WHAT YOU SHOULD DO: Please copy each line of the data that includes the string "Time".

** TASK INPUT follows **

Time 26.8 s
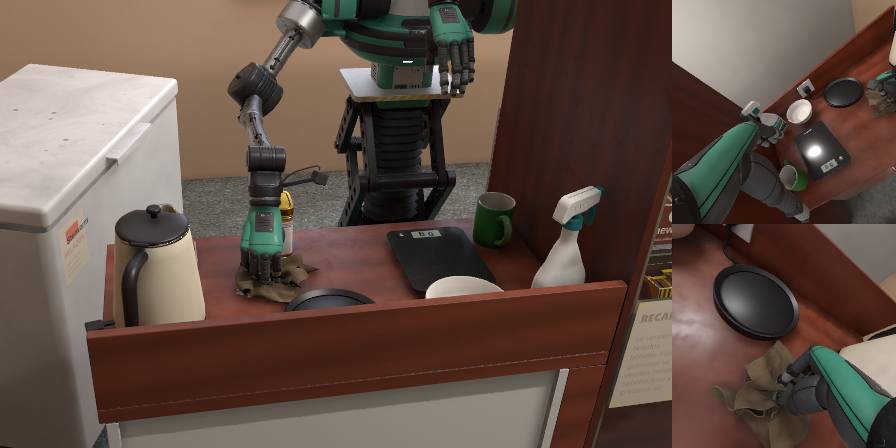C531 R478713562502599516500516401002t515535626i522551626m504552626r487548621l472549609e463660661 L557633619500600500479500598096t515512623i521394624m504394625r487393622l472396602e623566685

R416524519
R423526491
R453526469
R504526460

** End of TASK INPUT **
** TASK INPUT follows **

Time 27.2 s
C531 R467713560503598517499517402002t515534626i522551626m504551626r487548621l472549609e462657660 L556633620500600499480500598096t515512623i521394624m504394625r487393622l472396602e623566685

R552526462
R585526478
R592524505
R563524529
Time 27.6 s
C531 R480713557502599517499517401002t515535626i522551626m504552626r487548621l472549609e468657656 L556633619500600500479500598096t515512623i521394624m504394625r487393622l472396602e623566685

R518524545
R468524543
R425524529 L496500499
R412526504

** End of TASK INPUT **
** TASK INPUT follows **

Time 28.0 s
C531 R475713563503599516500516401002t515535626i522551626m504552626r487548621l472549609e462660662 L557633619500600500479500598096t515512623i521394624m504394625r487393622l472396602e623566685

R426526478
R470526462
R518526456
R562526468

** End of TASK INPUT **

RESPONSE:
Time 26.8 s
Time 27.2 s
Time 27.6 s
Time 28.0 s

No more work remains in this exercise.